Upholding the court’s dignity: In a recent speech, he reminded judges how repressive regimes often target the judiciary by playing on the public’s dissatisfaction with elite institutions. Judges, he argued, could not be “blind residents of elite institutions”. Such exhortations, however, were not merely confined to speeches. As chief justice of the Sindh High Court, he was mainly responsible for the largest distribution of compensation in Pakistan’s legal history to the victims of Karachi’s Baldia factory fire. More importantly perhaps, in contrast to some others in the legal profession, Justice Baqar highlighted the importance of evolving an objective criterion, thus, bringing an end to the opacity that currently shrouds judicial appointments.

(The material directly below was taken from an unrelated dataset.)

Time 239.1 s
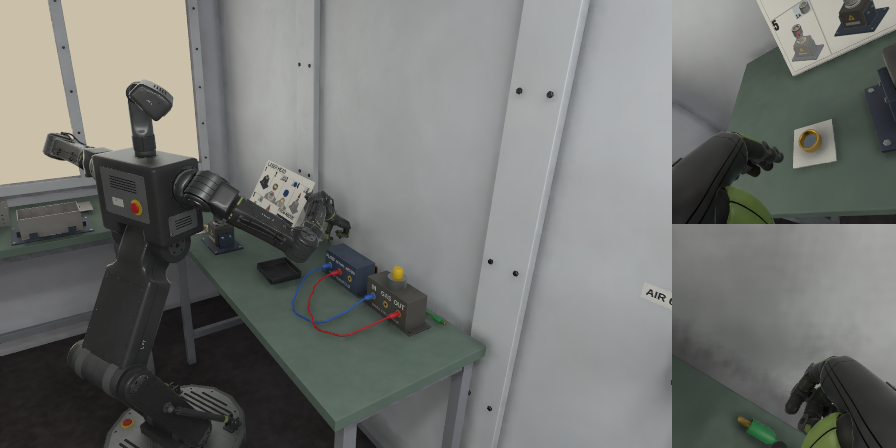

Judicial independence: Critical to the survival of the authoritarian regime that has dominated our polity in recent times have been attempts to emasculate the judiciary. The reference against Justice Isa was, therefore, symptomatic of a larger problem where judges not susceptible to the executive’s diktats were targeted and vilified. Justice Baqar led the court’s response to these malicious references. In holding that while judges ought to be accountable, they were also entitled to the equal protection of the law, Justice Baqar not only gave Justice Isa a fresh lease of life but preserved the flickering light of justice, thus, saving judicial independence from eternal darkness.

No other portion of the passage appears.